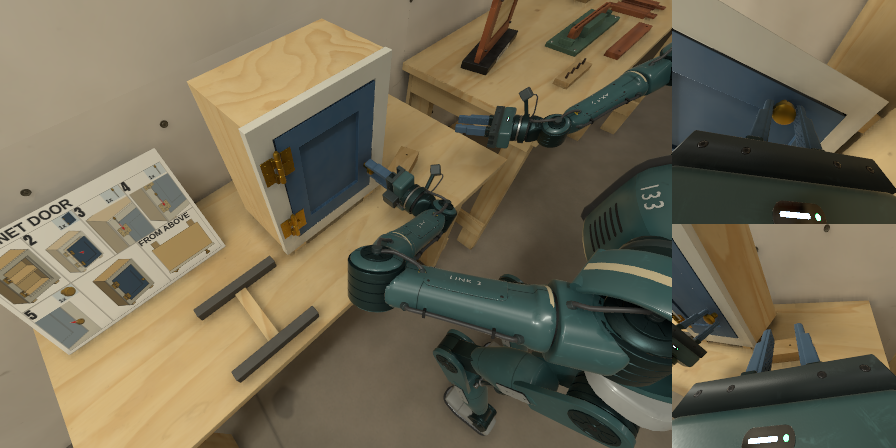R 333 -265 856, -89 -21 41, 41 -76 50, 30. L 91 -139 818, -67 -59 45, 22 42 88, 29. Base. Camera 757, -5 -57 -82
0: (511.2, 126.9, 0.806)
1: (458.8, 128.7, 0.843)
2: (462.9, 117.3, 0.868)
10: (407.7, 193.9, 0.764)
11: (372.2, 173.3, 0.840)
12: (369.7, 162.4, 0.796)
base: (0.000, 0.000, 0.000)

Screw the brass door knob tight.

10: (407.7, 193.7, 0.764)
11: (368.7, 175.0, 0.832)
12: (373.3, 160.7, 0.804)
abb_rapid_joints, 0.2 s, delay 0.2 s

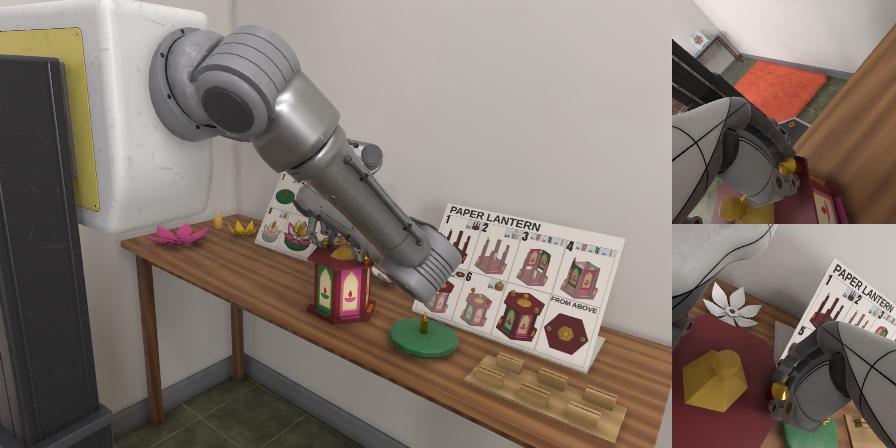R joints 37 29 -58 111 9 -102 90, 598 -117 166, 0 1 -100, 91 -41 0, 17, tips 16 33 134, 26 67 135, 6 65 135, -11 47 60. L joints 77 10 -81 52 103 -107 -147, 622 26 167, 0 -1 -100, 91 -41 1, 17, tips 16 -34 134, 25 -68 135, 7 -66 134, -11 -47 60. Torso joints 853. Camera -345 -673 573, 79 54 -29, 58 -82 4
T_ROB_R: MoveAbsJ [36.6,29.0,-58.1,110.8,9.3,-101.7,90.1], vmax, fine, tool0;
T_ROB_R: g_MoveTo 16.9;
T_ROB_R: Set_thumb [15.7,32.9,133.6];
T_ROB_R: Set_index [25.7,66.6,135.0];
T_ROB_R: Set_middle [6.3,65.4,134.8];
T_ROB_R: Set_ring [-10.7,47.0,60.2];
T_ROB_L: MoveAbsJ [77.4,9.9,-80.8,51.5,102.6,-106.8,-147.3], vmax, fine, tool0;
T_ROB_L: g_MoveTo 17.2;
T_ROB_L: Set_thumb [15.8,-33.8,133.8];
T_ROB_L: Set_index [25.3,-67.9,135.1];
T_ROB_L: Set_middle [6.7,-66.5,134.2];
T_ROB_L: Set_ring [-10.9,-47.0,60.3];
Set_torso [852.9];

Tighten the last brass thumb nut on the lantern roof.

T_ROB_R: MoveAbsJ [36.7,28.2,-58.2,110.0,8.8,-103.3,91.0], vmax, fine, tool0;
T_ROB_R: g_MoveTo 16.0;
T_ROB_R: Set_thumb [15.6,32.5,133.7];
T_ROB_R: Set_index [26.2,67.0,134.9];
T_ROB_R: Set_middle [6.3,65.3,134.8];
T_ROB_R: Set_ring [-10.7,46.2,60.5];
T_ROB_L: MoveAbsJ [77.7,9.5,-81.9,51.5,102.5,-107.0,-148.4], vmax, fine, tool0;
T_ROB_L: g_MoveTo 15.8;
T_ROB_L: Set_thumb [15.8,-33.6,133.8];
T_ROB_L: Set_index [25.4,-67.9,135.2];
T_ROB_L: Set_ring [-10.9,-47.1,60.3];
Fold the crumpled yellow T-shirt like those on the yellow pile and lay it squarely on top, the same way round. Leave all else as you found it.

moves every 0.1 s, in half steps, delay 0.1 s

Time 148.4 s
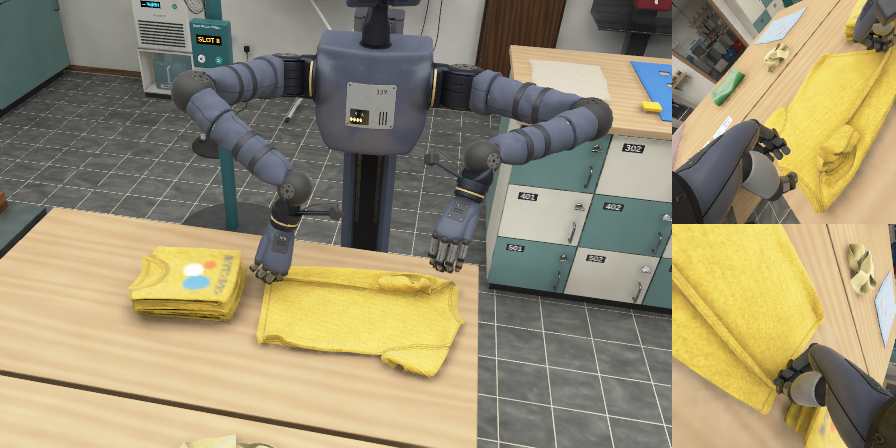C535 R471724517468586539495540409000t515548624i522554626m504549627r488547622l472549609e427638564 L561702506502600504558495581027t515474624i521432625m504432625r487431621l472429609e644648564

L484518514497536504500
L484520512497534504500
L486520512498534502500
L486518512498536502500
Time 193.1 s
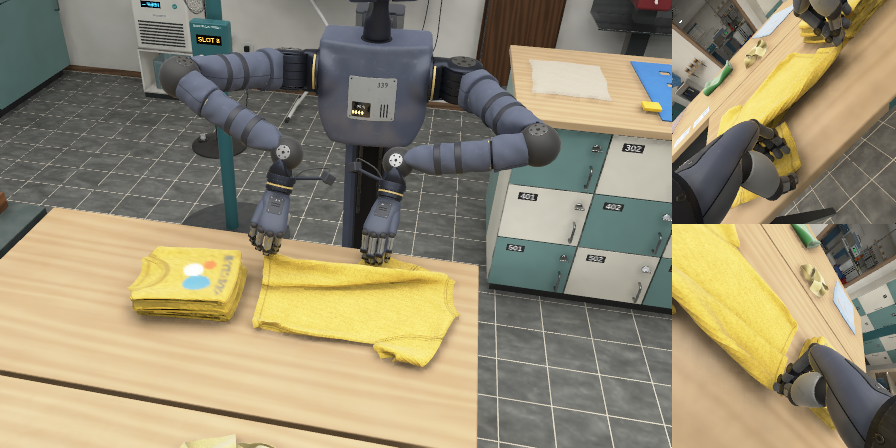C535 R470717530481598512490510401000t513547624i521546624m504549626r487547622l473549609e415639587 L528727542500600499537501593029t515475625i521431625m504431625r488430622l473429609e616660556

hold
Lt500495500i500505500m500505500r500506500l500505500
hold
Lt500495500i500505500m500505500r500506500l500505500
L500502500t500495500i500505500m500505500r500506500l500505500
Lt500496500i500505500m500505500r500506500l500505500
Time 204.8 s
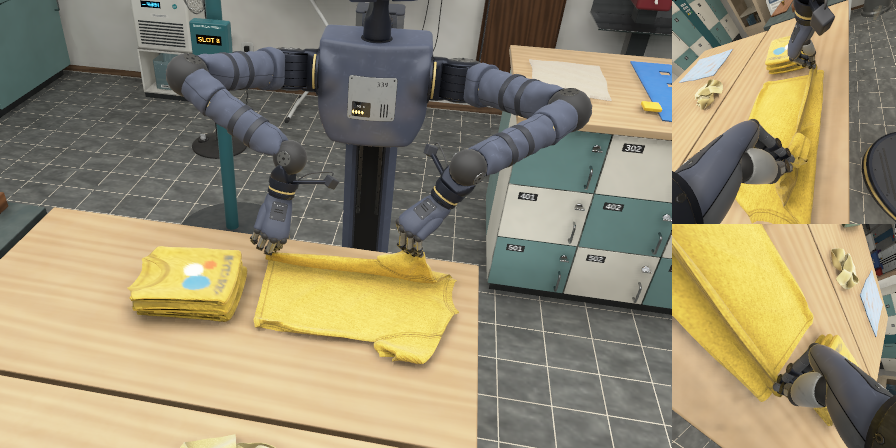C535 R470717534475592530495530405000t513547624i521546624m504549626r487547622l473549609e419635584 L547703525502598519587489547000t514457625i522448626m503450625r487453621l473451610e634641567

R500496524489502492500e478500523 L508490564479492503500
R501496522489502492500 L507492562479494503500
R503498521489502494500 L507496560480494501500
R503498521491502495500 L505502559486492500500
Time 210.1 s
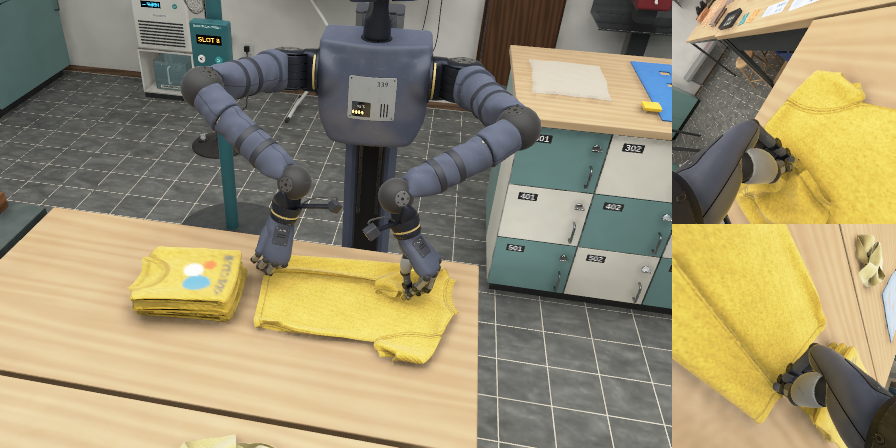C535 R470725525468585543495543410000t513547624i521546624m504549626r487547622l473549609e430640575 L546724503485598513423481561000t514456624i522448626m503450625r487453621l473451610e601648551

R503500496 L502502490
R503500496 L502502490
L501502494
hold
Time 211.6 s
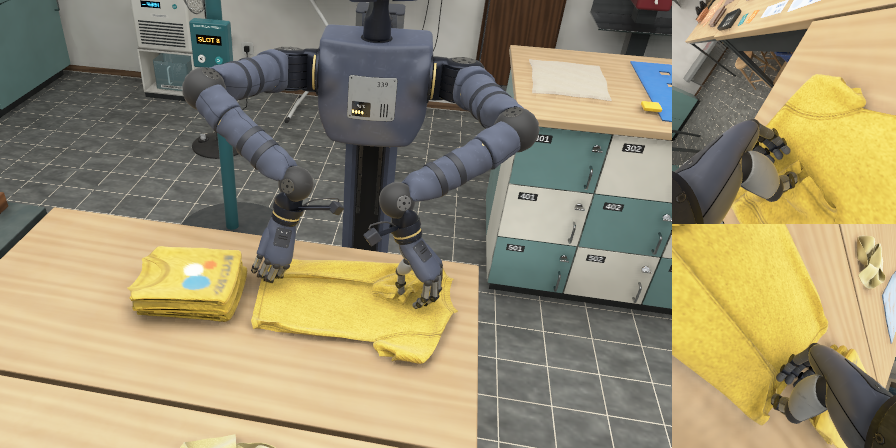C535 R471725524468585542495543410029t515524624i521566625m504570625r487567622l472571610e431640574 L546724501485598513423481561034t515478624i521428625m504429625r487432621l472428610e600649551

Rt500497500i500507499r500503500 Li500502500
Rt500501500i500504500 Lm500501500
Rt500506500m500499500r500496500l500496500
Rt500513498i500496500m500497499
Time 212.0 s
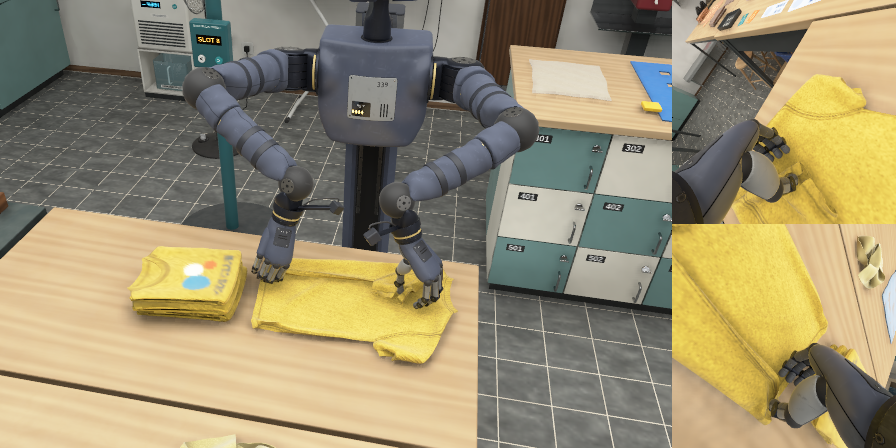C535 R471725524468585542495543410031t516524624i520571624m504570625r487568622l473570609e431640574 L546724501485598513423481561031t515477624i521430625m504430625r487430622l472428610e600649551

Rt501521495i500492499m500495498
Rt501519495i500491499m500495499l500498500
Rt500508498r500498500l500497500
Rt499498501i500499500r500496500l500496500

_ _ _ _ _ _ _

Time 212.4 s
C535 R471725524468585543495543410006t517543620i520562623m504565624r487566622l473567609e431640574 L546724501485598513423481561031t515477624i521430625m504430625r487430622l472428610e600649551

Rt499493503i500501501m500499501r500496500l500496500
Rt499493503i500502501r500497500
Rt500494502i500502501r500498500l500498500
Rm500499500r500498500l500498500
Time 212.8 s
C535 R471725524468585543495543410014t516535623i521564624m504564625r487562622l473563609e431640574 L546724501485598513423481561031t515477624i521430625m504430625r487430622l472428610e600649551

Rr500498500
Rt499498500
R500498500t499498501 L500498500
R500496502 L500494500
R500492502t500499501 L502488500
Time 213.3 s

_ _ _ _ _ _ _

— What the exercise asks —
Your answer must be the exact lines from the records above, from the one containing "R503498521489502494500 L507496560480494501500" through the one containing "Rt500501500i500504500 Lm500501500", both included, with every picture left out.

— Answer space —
R503498521489502494500 L507496560480494501500
R503498521491502495500 L505502559486492500500
Time 210.1 s
C535 R470725525468585543495543410000t513547624i521546624m504549626r487547622l473549609e430640575 L546724503485598513423481561000t514456624i522448626m503450625r487453621l473451610e601648551

R503500496 L502502490
R503500496 L502502490
L501502494
hold
Time 211.6 s
C535 R471725524468585542495543410029t515524624i521566625m504570625r487567622l472571610e431640574 L546724501485598513423481561034t515478624i521428625m504429625r487432621l472428610e600649551

Rt500497500i500507499r500503500 Li500502500
Rt500501500i500504500 Lm500501500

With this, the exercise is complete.